Re: Deadlock between logrep apply worker and tablesync worker

From: vignesh C <vignesh21(at)gmail(dot)com>
To: Amit Kapila <amit(dot)kapila16(at)gmail(dot)com>
Cc: "houzj(dot)fnst(at)fujitsu(dot)com" <houzj(dot)fnst(at)fujitsu(dot)com>, Tom Lane <tgl(at)sss(dot)pgh(dot)pa(dot)us>, "pgsql-hackers(at)lists(dot)postgresql(dot)org" <pgsql-hackers(at)lists(dot)postgresql(dot)org>
Subject: Re: Deadlock between logrep apply worker and tablesync worker
Date: 2023-01-30 03:50:10
Message-ID: CALDaNm2yFD3yC4G+1WXdywmf=iEYCw-zqmBtJC93Yj1LoQY99A@mail.gmail.com
Views: Raw Message | Whole Thread | Download mbox | Resend email
Thread:
Lists: pgsql-hackers

On Sat, 28 Jan 2023 at 11:26, Amit Kapila <amit(dot)kapila16(at)gmail(dot)com> wrote:
>
> On Sat, Jan 28, 2023 at 9:36 AM houzj(dot)fnst(at)fujitsu(dot)com
> <houzj(dot)fnst(at)fujitsu(dot)com> wrote:
> >
> > On Friday, January 27, 2023 8:16 PM Amit Kapila <amit(dot)kapila16(at)gmail(dot)com>
> > >
> > > On Fri, Jan 27, 2023 at 3:45 PM vignesh C <vignesh21(at)gmail(dot)com> wrote:
> > > >
> > > > On Mon, 23 Jan 2023 at 10:52, Amit Kapila <amit(dot)kapila16(at)gmail(dot)com>
> > > wrote:
> > > > >
> > > > > IIRC, this is done to prevent concurrent drops of origin drop say by
> > > > > exposed API pg_replication_origin_drop(). See the discussion in [1]
> > > > > related to it. If we want we can optimize it so that we can acquire
> > > > > the lock on the specific origin as mentioned in comments
> > > > > replorigin_drop_by_name() but it was not clear that this operation
> > > > > would be frequent enough.
> > > >
> > > > Here is an attached patch to lock the replication origin record using
> > > > LockSharedObject instead of locking pg_replication_origin relation in
> > > > ExclusiveLock mode. Now tablesync worker will wait only if the
> > > > tablesync worker is trying to drop the same replication origin which
> > > > has already been dropped by the apply worker, the other tablesync
> > > > workers will be able to successfully drop the replication origin
> > > > without any wait.
> > > >
> > >
> > > There is a code in the function replorigin_drop_guts() that uses the
> > > functionality introduced by replorigin_exists().
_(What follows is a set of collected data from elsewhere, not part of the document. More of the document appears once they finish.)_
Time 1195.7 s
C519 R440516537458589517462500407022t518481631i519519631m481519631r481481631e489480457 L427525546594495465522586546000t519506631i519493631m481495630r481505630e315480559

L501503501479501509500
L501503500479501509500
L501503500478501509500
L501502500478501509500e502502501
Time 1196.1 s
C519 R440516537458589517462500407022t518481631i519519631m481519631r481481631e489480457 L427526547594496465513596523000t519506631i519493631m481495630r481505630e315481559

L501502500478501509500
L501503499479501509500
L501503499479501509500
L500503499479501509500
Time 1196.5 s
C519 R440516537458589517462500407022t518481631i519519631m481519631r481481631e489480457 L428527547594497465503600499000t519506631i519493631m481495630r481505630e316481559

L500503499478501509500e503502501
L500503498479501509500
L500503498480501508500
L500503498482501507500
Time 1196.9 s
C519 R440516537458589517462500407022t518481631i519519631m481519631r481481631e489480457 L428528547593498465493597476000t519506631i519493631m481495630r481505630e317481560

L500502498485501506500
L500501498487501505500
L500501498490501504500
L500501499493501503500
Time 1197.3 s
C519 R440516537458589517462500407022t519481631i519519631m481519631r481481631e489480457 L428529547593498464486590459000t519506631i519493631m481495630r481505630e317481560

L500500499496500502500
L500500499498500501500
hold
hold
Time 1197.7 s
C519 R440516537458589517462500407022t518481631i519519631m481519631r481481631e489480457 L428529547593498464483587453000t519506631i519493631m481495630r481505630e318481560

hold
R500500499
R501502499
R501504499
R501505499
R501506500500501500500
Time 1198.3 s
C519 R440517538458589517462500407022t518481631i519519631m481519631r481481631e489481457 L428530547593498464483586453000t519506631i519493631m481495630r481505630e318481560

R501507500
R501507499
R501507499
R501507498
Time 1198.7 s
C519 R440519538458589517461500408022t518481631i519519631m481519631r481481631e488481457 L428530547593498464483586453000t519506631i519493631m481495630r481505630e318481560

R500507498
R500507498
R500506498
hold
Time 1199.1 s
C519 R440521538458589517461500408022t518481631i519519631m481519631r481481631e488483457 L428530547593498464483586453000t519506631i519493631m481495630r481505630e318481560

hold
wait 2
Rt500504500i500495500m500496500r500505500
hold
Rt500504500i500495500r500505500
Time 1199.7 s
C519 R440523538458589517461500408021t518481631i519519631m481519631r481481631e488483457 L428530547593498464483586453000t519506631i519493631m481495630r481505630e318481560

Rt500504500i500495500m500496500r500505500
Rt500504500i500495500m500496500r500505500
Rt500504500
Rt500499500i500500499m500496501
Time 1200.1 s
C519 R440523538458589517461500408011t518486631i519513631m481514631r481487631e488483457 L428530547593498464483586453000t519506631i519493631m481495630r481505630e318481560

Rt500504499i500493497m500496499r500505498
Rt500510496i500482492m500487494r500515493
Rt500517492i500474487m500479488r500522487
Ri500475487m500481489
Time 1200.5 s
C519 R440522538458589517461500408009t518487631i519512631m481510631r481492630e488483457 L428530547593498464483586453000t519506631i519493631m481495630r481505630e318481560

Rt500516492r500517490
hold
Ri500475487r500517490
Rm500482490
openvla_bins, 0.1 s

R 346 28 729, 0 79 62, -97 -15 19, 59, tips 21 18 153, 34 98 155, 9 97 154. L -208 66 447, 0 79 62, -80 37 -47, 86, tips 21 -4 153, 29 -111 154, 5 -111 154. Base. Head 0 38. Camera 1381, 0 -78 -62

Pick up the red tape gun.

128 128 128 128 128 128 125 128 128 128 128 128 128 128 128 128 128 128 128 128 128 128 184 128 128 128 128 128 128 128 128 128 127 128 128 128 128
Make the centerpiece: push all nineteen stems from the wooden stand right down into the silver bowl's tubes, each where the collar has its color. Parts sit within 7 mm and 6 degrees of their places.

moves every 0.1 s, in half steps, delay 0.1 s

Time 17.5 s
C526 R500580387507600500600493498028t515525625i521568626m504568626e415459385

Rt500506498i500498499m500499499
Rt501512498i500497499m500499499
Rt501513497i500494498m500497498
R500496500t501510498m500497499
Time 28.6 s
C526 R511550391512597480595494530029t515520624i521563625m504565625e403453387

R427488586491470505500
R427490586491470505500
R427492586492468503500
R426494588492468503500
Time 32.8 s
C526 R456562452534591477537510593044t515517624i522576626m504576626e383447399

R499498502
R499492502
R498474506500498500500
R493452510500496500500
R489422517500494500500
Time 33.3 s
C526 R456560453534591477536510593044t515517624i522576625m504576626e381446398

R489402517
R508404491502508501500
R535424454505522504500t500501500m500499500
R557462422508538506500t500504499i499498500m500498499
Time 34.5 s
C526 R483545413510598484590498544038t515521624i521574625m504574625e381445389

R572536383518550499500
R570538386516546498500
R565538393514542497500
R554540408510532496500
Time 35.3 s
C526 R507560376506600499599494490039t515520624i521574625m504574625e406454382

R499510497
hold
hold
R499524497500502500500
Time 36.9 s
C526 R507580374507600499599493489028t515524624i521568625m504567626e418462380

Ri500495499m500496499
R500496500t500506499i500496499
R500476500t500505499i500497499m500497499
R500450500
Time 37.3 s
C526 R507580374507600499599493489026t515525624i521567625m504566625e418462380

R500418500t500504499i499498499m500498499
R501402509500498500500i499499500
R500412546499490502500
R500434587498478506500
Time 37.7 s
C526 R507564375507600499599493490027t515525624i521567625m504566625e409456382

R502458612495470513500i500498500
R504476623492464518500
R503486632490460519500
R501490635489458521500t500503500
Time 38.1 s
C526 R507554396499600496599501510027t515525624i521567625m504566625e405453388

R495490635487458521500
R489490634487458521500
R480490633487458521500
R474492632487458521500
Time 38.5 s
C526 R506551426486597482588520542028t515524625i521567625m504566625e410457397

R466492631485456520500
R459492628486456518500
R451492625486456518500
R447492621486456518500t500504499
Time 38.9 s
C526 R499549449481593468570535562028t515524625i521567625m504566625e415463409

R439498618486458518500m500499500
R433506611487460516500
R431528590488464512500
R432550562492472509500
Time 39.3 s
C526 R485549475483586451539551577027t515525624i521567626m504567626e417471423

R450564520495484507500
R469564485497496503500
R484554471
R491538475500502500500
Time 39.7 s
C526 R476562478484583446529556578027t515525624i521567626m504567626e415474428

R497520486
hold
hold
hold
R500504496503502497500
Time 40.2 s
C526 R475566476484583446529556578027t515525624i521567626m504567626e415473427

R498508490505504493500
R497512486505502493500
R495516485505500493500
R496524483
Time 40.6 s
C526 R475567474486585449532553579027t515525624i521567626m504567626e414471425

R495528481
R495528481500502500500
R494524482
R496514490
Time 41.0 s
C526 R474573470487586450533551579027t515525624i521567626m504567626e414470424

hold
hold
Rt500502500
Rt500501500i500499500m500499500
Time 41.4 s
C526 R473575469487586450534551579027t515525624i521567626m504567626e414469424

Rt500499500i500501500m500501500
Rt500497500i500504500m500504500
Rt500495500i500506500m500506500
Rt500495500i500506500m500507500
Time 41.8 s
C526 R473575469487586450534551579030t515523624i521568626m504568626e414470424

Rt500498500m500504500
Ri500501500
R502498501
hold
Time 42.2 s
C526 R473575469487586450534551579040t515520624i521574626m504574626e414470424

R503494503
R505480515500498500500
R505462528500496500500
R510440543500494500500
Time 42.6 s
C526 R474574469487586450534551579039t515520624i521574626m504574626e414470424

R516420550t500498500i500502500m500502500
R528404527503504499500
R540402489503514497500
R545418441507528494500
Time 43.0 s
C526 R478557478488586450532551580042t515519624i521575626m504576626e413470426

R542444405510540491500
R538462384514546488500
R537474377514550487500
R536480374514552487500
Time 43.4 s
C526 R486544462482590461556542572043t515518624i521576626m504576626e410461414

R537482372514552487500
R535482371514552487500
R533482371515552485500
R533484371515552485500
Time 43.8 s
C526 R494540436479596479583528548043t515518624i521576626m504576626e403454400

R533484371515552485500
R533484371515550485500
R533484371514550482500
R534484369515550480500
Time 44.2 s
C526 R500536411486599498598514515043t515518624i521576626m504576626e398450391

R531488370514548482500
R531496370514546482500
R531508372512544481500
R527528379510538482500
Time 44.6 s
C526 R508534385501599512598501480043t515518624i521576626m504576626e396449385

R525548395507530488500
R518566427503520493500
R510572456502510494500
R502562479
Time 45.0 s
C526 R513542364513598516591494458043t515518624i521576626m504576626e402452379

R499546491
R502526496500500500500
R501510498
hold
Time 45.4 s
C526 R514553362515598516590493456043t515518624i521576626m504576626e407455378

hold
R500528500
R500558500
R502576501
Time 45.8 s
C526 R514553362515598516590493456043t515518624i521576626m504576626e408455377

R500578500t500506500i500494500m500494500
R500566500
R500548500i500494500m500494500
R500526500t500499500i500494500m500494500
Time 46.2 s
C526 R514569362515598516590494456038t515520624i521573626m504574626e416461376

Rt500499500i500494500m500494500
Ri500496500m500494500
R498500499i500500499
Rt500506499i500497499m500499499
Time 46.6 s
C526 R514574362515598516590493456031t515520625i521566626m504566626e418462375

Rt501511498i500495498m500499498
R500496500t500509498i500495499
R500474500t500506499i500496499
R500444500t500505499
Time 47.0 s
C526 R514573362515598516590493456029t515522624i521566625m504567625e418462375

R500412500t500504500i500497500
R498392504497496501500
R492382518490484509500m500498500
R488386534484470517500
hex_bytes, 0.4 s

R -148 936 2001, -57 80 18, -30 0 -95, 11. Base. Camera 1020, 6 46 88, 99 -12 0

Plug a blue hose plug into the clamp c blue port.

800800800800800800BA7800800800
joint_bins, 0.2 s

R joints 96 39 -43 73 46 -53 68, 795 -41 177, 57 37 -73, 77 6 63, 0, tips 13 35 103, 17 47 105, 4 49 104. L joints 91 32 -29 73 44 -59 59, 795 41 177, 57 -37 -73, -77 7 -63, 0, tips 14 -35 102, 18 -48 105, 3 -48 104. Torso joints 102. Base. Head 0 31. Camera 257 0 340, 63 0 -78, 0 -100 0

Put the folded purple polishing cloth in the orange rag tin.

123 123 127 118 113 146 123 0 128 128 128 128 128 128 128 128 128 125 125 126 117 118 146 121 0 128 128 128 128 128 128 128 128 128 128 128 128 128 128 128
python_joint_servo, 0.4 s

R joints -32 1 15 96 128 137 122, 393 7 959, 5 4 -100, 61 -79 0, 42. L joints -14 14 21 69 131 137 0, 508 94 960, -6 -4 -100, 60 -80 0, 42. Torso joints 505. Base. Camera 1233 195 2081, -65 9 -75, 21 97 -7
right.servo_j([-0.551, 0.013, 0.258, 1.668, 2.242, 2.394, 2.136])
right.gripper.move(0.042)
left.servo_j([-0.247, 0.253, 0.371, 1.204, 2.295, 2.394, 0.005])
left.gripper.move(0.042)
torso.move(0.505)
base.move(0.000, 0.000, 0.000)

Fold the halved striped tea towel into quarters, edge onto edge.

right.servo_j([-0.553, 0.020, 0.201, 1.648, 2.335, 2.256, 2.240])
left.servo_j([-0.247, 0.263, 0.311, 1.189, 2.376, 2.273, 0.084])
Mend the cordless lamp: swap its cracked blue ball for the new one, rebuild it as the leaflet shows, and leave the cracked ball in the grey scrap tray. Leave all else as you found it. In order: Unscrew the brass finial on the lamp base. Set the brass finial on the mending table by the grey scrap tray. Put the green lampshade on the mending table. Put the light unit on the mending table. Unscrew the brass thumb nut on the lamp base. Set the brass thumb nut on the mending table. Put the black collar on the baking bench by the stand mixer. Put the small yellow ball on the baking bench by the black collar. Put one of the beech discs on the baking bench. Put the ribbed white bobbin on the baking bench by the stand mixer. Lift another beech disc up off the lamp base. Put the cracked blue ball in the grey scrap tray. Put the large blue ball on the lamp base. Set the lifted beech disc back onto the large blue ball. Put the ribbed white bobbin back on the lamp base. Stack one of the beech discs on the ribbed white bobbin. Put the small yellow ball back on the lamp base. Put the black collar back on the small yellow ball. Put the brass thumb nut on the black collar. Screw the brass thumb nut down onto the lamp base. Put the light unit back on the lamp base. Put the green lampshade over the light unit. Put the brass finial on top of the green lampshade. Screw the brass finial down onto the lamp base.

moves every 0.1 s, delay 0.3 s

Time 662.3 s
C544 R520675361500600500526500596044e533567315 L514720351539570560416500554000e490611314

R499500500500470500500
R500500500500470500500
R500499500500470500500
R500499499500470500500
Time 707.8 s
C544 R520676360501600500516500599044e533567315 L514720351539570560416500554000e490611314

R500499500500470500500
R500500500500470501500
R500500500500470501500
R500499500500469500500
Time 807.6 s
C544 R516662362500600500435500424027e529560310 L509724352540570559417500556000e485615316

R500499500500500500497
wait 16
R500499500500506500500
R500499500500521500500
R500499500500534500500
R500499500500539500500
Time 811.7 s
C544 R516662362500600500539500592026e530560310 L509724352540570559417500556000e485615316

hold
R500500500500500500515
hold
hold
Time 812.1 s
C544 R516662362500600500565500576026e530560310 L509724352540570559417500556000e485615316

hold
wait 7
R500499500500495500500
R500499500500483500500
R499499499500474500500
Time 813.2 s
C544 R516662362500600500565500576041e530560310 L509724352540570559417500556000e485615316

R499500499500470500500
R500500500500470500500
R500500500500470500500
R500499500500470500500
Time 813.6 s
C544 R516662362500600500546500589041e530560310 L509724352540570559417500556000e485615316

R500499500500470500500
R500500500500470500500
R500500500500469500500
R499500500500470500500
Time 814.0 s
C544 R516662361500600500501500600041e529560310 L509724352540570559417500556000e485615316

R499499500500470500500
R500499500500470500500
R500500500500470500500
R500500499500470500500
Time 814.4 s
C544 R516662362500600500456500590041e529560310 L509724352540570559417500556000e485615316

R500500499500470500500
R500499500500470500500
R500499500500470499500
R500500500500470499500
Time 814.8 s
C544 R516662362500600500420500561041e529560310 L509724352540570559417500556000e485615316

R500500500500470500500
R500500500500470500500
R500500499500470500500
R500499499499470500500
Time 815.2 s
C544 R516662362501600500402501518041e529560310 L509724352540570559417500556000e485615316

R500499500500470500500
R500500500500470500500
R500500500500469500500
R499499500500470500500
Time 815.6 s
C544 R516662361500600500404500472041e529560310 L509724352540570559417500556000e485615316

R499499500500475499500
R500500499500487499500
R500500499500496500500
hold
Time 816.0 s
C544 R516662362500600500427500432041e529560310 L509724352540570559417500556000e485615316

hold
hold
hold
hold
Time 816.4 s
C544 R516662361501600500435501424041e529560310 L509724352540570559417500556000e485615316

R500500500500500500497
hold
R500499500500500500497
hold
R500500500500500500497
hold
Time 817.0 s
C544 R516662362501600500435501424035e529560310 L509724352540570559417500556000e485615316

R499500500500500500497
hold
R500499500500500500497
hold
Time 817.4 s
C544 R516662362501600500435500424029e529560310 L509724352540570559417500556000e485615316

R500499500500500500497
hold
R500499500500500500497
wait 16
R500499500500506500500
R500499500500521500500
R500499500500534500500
Can we reuse this function for
> > > the same?
> >
> > Maybe we can use SearchSysCacheExists1 to check the existence instead of
> > adding a new function.
> >
>
> Yeah, I think that would be better.
>
> > One comment about the patch.
> >
> > @@ -430,23 +445,21 @@ replorigin_drop_by_name(const char *name, bool missing_ok, bool nowait)
> > ...
> > + /* Drop the replication origin if it has not been dropped already */
> > + if (replorigin_exists(roident))
> > replorigin_drop_guts(rel, roident, nowait);
> >
> > If developer pass missing_ok as false, should we report an ERROR here
> > instead of silently return ?
> >
>
> One thing that looks a bit odd is that we will anyway have a similar
> check in replorigin_drop_guts() which is a static function and called
> from only one place, so, will it be required to check at both places?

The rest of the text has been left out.